James W. Needham, M.D. ’48, HS ’51, died on November 16 in Los Angeles. He was 81. From 1951 to 1955 Needham was a flight surgeon in the U.S. Air Force. He started a practice in Van Nuys, Calif., and joined the faculty at the University of California, Los Angeles. He was a consultant for the March of Dimes and a fellow of the American Geriatrics Society.

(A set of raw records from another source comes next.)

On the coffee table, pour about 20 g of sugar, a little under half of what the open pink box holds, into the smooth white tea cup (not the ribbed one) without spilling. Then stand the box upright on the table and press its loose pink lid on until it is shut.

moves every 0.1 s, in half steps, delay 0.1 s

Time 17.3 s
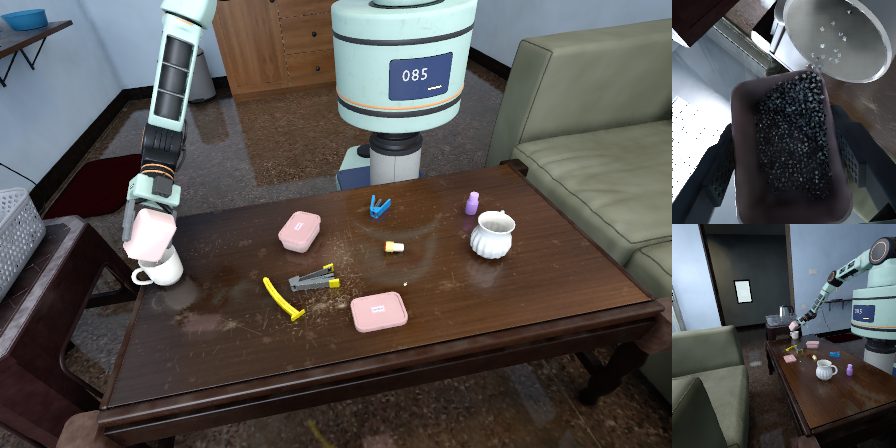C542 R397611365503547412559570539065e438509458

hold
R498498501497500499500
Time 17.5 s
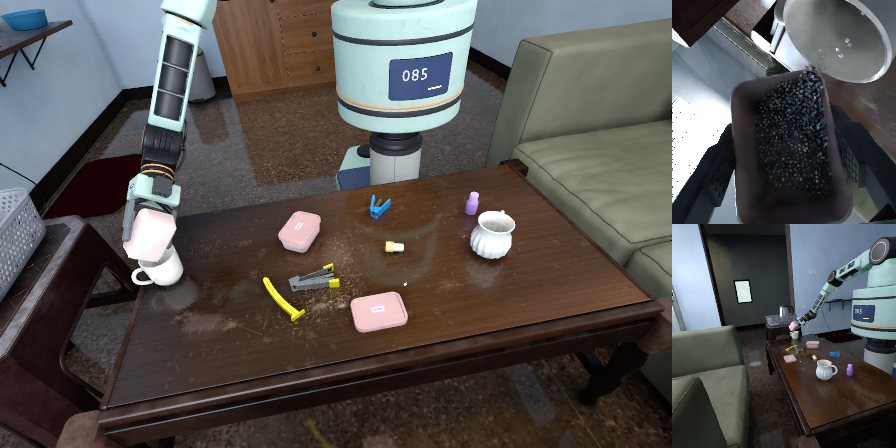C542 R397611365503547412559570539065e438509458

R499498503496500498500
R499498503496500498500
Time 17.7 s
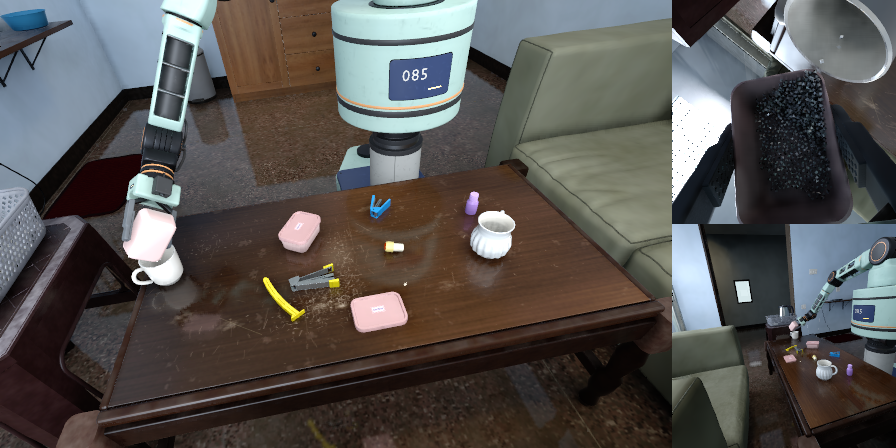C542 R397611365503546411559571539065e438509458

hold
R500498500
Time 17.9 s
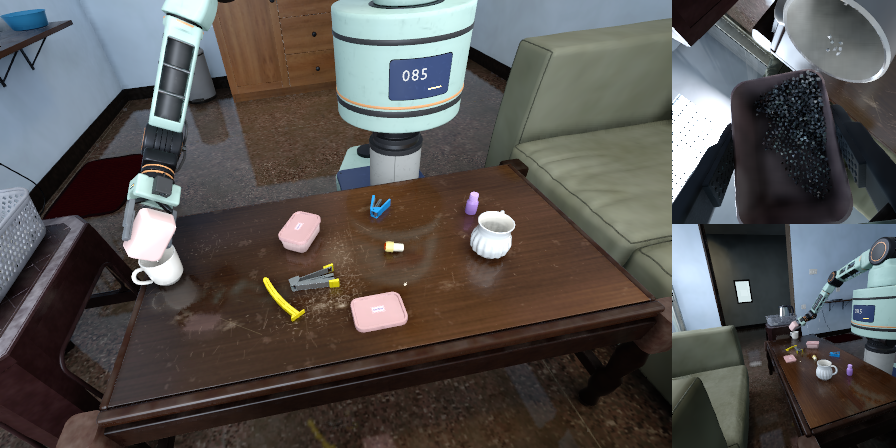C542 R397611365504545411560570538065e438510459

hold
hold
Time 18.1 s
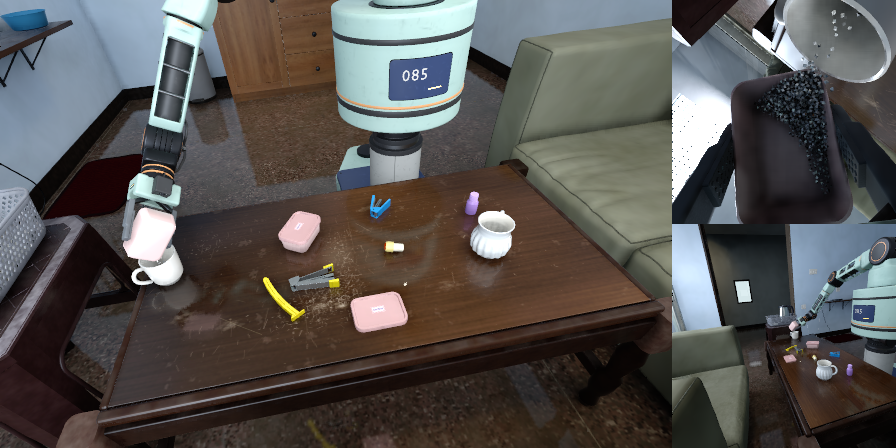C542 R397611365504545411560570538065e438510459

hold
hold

Elizabeth D. Robinton, Ph.D. ’50, died on January 9 in Lenox, Mass. She was 97. A microbiologist with a strong interest in public health, Robinton earned her bachelor’s degree at Columbia University’s Teachers College and went on to complete a master’s at Smith College. She worked at the Kentucky State Public Health Laboratories and the Connecticut Public Health Laboratory, in Hartford, before beginning an academic career in 1944 teaching biology at Smith College. After receiving her doctorate in public health in 1950 from Yale, Robinton became tenured in 1954, and in 1967 became the first chair of Smith’s new department of biological science. In 1994, as professor emeritus, Robinton was awarded Smith’s Charis Medal “in recognition of academic excellence, loyalty and commitment to teaching and students.”

Joseph Ross, M.D. ’62, died on December 27 at his home in Wayland, Mass. A psychiatrist for more than 30 years, Ross was a Woodrow Wilson fellow while earning a master’s in philosophy at Yale’s Graduate School of Arts and Sciences. After attaining his medical degree and completing a residency in psychiatry at University Hospital in Boston, he served as a lieutenant commander with the U.S. Navy at Quantico, Va., where he provided psychiatric care for servicemen and servicewomen and their families. He served as assistant director and then director of Trinity Mental Health Center in Framingham, Mass., and was on the medical staff at MetroWest Medical Center, formerly Framingham Union Hospital. Ross maintained a private practice in Natick, Mass., for more than 20 years and served for more than 25 years as a psychiatric consultant for St. Patrick’s Manor, a retirement community in Framingham.

Edwin J. Scott, M.D. ’42, died on February 10 in Hawthorne, N.Y. He was 91. Scott served as a medical technician during World War II, stationed in England, France and Iceland and at Walter Reed General Hospital. In 1948 he became an editorial artist at the Sunday Mirror Magazine for King Features and was later named art director in the promotion department.

Richmond W. Smith Jr., M.D. ’42, died on December 1 in Camden, Maine. He was 90. Smith served for three years as a medical officer in the U.S. Navy during World War II, serving in the battle of Leyte Gulf and early phases of the assault on Okinawa. After the war he completed his residency and a research fellowship at New York Hospital-Cornell Medical Center. After the war he returned to Henry Ford Hospital in Detroit, where he had done his internship. While there he established the Division of Endocrinology and became chair of medicine, publishing articles on obesity research. He also conducted research into osteoporosis and made the first appraisal of the social and economic importance of the disease in the 1960s.

Hilliard Spitz, M.D. ’43, died on December 13 in New London, Conn. He was 90. After his graduation Spitz interned at Mount Sinai Hospital in New York City. He then joined the U.S. Navy, serving as a medical officer at the time of the Normandy invasion in 1944. He also served in the Pacific. In 1948 he returned to New London, his hometown, and started a practice in internal medicine. In 1976 and 1977 he served as president of the Connecticut State Medical Society.

Robert W. Wroblewski, M.D. ’58, died on December 16. He was 78. Wroblewski began his career as a general surgeon in 1963 in Akron, Ohio. After additional training he switched to oncology and oncological surgery, completing a two-year fellowship in oncology at the Boston University Medical Center in 1974. He was chief of oncology at Akron General Medical Center, director of oncology at Medina Community Hospital in Medina, Ohio, and cancer program director at Good Samaritan Hospital in Vincennes, Ind.